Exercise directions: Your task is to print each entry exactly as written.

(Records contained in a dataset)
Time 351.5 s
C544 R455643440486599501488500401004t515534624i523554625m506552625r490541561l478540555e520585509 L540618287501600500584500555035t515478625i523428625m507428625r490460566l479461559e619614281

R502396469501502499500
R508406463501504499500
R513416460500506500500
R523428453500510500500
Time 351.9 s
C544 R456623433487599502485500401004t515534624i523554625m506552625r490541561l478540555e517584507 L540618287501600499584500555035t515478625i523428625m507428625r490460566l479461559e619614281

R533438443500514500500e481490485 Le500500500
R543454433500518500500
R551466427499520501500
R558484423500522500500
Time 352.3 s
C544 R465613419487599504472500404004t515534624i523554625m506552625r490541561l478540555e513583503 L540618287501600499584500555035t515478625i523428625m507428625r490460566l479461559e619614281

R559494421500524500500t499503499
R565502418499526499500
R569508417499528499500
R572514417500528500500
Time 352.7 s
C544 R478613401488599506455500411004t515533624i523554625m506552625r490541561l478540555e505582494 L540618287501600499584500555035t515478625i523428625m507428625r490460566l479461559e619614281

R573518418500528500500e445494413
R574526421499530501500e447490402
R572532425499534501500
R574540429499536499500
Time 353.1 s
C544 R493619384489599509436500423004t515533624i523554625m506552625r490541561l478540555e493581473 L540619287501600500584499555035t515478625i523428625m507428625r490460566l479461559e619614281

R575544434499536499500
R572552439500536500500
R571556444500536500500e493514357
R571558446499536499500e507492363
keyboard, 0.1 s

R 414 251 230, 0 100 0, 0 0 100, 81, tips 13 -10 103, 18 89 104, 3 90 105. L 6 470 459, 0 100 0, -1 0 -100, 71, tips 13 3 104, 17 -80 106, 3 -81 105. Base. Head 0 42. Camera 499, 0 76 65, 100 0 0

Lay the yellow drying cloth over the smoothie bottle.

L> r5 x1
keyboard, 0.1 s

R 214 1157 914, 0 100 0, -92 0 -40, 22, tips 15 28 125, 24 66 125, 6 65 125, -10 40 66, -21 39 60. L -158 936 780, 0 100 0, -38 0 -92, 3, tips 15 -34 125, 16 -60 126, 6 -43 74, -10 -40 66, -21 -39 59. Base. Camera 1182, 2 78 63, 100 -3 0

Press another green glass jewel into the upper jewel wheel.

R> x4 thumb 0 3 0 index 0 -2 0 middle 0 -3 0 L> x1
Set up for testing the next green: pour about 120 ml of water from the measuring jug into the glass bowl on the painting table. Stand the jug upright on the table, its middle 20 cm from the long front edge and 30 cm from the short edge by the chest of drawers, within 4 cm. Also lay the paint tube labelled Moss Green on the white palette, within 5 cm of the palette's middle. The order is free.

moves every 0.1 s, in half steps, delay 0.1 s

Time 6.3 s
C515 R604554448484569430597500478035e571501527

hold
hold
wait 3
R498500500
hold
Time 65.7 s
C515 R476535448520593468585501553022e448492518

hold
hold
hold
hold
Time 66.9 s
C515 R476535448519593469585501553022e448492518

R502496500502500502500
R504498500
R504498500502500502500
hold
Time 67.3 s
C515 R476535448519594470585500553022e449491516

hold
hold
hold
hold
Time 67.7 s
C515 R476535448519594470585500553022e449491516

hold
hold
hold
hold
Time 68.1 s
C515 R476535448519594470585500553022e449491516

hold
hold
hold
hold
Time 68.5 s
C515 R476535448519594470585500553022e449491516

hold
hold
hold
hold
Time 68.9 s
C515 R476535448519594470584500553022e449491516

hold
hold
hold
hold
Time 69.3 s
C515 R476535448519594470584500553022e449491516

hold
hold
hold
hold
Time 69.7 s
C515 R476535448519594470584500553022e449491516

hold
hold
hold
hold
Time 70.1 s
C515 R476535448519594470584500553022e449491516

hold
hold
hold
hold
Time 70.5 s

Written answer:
Time 351.5 s
C544 R455643440486599501488500401004t515534624i523554625m506552625r490541561l478540555e520585509 L540618287501600500584500555035t515478625i523428625m507428625r490460566l479461559e619614281

R502396469501502499500
R508406463501504499500
R513416460500506500500
R523428453500510500500
Time 351.9 s
C544 R456623433487599502485500401004t515534624i523554625m506552625r490541561l478540555e517584507 L540618287501600499584500555035t515478625i523428625m507428625r490460566l479461559e619614281

R533438443500514500500e481490485 Le500500500
R543454433500518500500
R551466427499520501500
R558484423500522500500
Time 352.3 s
C544 R465613419487599504472500404004t515534624i523554625m506552625r490541561l478540555e513583503 L540618287501600499584500555035t515478625i523428625m507428625r490460566l479461559e619614281

R559494421500524500500t499503499
R565502418499526499500
R569508417499528499500
R572514417500528500500
Time 352.7 s
C544 R478613401488599506455500411004t515533624i523554625m506552625r490541561l478540555e505582494 L540618287501600499584500555035t515478625i523428625m507428625r490460566l479461559e619614281

R573518418500528500500e445494413
R574526421499530501500e447490402
R572532425499534501500
R574540429499536499500
Time 353.1 s
C544 R493619384489599509436500423004t515533624i523554625m506552625r490541561l478540555e493581473 L540619287501600500584499555035t515478625i523428625m507428625r490460566l479461559e619614281

R575544434499536499500
R572552439500536500500
R571556444500536500500e493514357
R571558446499536499500e507492363
keyboard, 0.1 s

R 414 251 230, 0 100 0, 0 0 100, 81, tips 13 -10 103, 18 89 104, 3 90 105. L 6 470 459, 0 100 0, -1 0 -100, 71, tips 13 3 104, 17 -80 106, 3 -81 105. Base. Head 0 42. Camera 499, 0 76 65, 100 0 0

Lay the yellow drying cloth over the smoothie bottle.

L> r5 x1
keyboard, 0.1 s

R 214 1157 914, 0 100 0, -92 0 -40, 22, tips 15 28 125, 24 66 125, 6 65 125, -10 40 66, -21 39 60. L -158 936 780, 0 100 0, -38 0 -92, 3, tips 15 -34 125, 16 -60 126, 6 -43 74, -10 -40 66, -21 -39 59. Base. Camera 1182, 2 78 63, 100 -3 0

Press another green glass jewel into the upper jewel wheel.

R> x4 thumb 0 3 0 index 0 -2 0 middle 0 -3 0 L> x1
Set up for testing the next green: pour about 120 ml of water from the measuring jug into the glass bowl on the painting table. Stand the jug upright on the table, its middle 20 cm from the long front edge and 30 cm from the short edge by the chest of drawers, within 4 cm. Also lay the paint tube labelled Moss Green on the white palette, within 5 cm of the palette's middle. The order is free.

moves every 0.1 s, in half steps, delay 0.1 s

Time 6.3 s
C515 R604554448484569430597500478035e571501527

hold
hold
wait 3
R498500500
hold
Time 65.7 s
C515 R476535448520593468585501553022e448492518

hold
hold
hold
hold
Time 66.9 s
C515 R476535448519593469585501553022e448492518

R502496500502500502500
R504498500
R504498500502500502500
hold
Time 67.3 s
C515 R476535448519594470585500553022e449491516

hold
hold
hold
hold
Time 67.7 s
C515 R476535448519594470585500553022e449491516

hold
hold
hold
hold
Time 68.1 s
C515 R476535448519594470585500553022e449491516

hold
hold
hold
hold
Time 68.5 s
C515 R476535448519594470585500553022e449491516

hold
hold
hold
hold
Time 68.9 s
C515 R476535448519594470584500553022e449491516

hold
hold
hold
hold
Time 69.3 s
C515 R476535448519594470584500553022e449491516

hold
hold
hold
hold
Time 69.7 s
C515 R476535448519594470584500553022e449491516

hold
hold
hold
hold
Time 70.1 s
C515 R476535448519594470584500553022e449491516

hold
hold
hold
hold
Time 70.5 s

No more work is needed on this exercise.